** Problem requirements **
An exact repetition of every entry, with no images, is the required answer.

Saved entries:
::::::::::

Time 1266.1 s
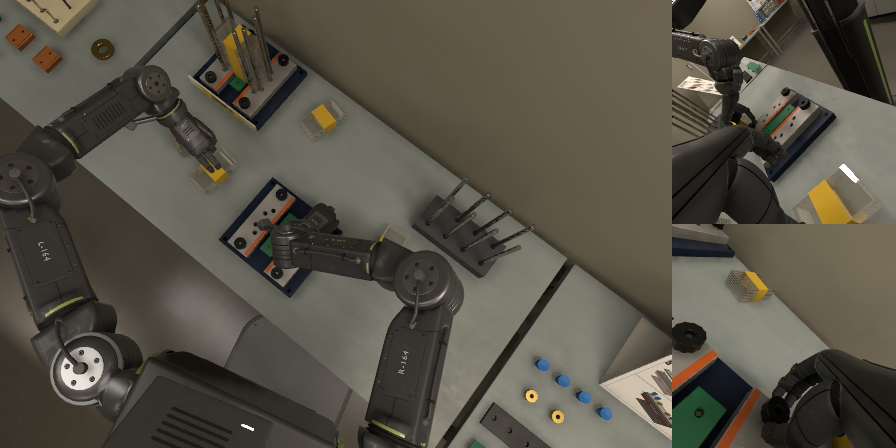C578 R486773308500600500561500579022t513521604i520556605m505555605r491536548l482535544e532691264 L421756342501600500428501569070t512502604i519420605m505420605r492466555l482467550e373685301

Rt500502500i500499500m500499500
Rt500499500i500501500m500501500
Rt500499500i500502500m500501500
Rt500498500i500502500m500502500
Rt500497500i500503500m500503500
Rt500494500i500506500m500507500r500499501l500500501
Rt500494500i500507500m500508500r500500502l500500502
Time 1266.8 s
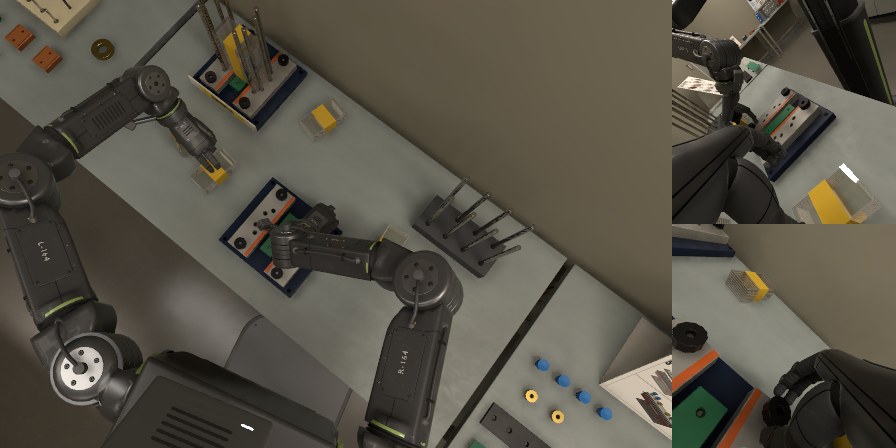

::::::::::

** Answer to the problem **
Time 1266.1 s
C578 R486773308500600500561500579022t513521604i520556605m505555605r491536548l482535544e532691264 L421756342501600500428501569070t512502604i519420605m505420605r492466555l482467550e373685301

Rt500502500i500499500m500499500
Rt500499500i500501500m500501500
Rt500499500i500502500m500501500
Rt500498500i500502500m500502500
Rt500497500i500503500m500503500
Rt500494500i500506500m500507500r500499501l500500501
Rt500494500i500507500m500508500r500500502l500500502
Time 1266.8 s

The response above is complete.